Complain to your doctor about a mental health problem and you will probably leave the surgery with a prescription for drugs, despite increasing doubts about their effectiveness and fears about side-effects. The prevailing wisdom is that psychiatric disorders are genetically based brain diseases, biological abnormalities that can be controlled with medication. Every year, doctors in England dole out 31 million prescriptions for antidepressants alone.
It is a state of affairs that makes Richard Bentall furious. In 2004, Bentall, professor of clinical psychology at the University of Bangor, wrote Madness Explained, in which he argued that hearing voices, hallucinations and other symptoms of “severe” mental illness are just exaggerations of quirks experienced by us all.
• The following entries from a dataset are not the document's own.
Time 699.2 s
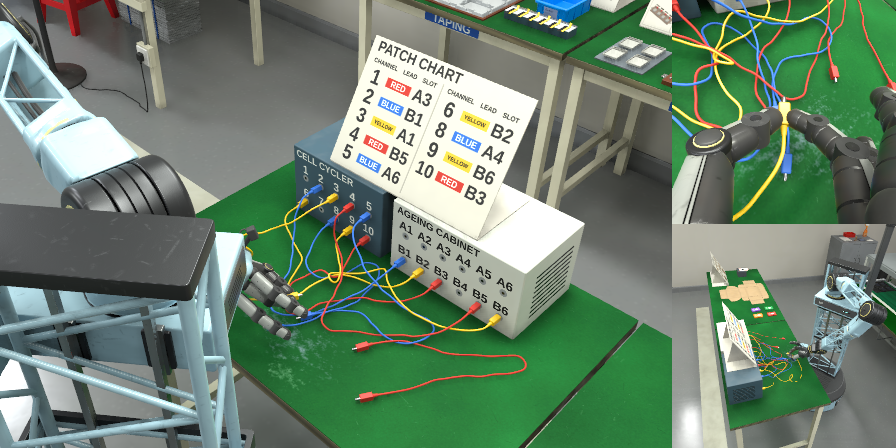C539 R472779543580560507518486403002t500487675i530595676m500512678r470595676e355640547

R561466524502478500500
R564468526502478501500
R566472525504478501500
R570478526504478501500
That won him the British Psychological Book Of The Year award. Now, in Doctoring The Mind: Why Psychiatric Treatments Fail, he criticises mental health services, and psychiatry in particular.
Doctoring the Mind paints a stark picture of a mental health system riddled with corruption and incompetence, in which shrinks live it up on pharmaceutical company cash while patients are disrespected, dehumanised and drugged to the eyeballs. Like the legendary “anti-psychiatrist” R.D. Laing before him, Bentall believes that people with mental health problems need understanding, support and respect. Unlike Laing, he offers evidence to back his claims, declaring himself a “rational anti-psychiatrist”.